European lawmakers on Tuesday were set to tighten rules governing the multibillion-dollar tobacco market by imposing bigger and bolder warnings on cigarette packs, banning most flavorings like menthol and strengthening regulation of electronic cigarettes.

The European Parliament vote in Strasbourg comes after months of bitter debate. Tobacco lobbyists decry the regulation as disproportionate and limiting consumer freedom, while European officials advocate the benefits to public health.

Under the proposed law, mandatory warnings would take up to 75 percent of tobacco packaging and be more prominent, with the inclusion of gruesome pictorials—some for example showing cancer-infested lungs—to discourage potential customers. It also aims to stop youngsters being swayed into smoking by new, fancy packaging, e-cigarettes or cigarettes featuring flavors such as menthol or fruit aromas.

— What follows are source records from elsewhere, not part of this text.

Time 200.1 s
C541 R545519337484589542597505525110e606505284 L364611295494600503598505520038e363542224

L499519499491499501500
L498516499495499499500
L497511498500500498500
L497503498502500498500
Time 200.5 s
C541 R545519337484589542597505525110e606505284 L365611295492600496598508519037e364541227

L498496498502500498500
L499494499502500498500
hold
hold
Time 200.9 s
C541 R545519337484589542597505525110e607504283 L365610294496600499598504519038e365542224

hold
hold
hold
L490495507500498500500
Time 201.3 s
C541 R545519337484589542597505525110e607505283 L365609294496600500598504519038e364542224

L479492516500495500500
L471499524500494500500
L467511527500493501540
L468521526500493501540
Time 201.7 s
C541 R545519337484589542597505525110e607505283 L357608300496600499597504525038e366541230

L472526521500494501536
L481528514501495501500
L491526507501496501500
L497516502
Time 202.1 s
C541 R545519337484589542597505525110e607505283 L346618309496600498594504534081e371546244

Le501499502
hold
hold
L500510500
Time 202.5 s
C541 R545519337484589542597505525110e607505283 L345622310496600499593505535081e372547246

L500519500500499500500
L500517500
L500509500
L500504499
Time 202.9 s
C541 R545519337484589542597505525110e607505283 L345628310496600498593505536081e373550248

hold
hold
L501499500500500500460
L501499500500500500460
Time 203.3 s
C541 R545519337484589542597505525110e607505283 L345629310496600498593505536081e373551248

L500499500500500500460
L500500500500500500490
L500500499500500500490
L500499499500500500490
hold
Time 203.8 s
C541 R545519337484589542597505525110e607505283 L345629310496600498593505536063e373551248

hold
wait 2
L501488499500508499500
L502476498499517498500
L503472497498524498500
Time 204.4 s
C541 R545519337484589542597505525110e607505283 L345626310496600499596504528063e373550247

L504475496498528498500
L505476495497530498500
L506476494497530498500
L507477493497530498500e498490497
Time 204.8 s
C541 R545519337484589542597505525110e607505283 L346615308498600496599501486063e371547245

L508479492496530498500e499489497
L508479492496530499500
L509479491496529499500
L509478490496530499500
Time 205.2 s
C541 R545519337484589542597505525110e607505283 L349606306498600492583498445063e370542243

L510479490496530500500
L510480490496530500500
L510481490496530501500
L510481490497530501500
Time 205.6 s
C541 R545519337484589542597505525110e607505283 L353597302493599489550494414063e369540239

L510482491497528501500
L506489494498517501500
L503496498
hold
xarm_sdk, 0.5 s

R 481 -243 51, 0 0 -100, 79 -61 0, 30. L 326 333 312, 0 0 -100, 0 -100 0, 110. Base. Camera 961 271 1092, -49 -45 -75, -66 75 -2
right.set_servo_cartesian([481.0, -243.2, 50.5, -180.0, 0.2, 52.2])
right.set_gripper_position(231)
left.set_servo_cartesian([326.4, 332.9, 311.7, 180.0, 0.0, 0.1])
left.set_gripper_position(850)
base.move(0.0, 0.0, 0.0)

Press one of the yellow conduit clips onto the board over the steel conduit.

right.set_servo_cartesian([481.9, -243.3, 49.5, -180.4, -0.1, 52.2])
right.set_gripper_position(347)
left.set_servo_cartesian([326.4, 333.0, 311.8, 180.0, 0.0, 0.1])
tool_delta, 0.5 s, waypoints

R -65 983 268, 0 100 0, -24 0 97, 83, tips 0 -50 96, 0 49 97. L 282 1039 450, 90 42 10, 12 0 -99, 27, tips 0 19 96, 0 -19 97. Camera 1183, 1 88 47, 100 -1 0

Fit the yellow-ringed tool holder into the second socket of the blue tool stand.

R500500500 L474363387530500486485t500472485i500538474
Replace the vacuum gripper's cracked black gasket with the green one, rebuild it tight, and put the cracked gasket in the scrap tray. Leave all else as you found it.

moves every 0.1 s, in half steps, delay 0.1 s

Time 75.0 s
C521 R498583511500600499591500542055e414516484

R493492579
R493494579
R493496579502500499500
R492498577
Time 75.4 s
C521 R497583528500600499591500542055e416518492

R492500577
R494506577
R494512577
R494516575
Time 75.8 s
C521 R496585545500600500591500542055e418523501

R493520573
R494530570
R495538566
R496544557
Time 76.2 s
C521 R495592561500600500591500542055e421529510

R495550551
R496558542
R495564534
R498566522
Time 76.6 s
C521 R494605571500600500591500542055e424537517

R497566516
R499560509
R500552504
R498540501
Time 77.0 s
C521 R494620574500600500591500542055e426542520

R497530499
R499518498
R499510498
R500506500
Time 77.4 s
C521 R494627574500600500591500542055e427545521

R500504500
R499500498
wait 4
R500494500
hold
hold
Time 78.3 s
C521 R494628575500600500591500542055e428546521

Smoking bans in public, limits on tobacco firms' advertising and other measures over the past decade have seen the number of smokers fall from an estimated 40 percent of the EU's 500 million citizens to 28 percent now. Still, treatment of smoke-related diseases costs about 25 billion euros ($34 billion) a year, and the EU estimates there are around 700,000 smoking-related deaths across the 28-nation bloc.

The issue proved highly divisive in Parliament, and last-minute amendments sought to water down the legislation, for instance seeking smaller mandatory warning on cigarette packages.

Ireland's Prime Minister Enda Kenny on Monday wrote a fervent appeal to lawmakers, urging them to stick to the bigger warning labels since "they are more effective at highlighting the dangers of smoking."

"Every year, more Europeans die from smoking than from the combined total of car accidents, fires, heroin, cocaine, murder and suicide," he said.

If a majority of lawmakers backs the legislation, Parliament must still reach a compromise with the EU governments on certain points before the rules can enter into force. Diplomats say a deal could be struck by the end of the year.

However, if lawmakers decide they want more time to evaluate the measures, adoption of new rules would run into procedural hurdles and collide with elections for a new European Parliament in May, likely delaying the legislation until early 2015.

The draft law would also limit the booming sector of e-cigarettes by demanding they be sold as therapeutic devices to help smokers kick the habit, rather than as a casual alternative to tobacco. The battery-operated products look like real cigarettes and turn nicotine into a vapor inhaled by the user. They are often marketed as a less harmful alternative to tobacco.

The tobacco industry has fiercely lobbied against the new rules, in an effort that officials and diplomats described as an unprecedented campaign to intimidate lawmakers and soften or frustrate the legislation.

The head of the World Health Organization, Margaret Chan, on Monday urged Parliament "to remain steadfast in the midst of these pressures" and to stick to the proposals "to abate the entirely avoidable deaths and diseases brought on by tobacco use."

"The tobacco industry is, once again, using an arsenal of economic arguments, precisely because such arguments are so effective in shifting the emphasis away from health, especially in times of financial austerity," she said.

The lobbying was led by Philip Morris International Inc., which owns several brands like Marlboro and called the new legislation "deeply flawed." The company maintains that, among other things, banning menthol, slim cigarettes or small packages would violate EU rules.

Philip Morris, with $8.5 billion of sales and 12,500 employees in Europe, also claimed the regulation could result in up to 175,000 job losses and lost tax revenues of 5 billion euros per year.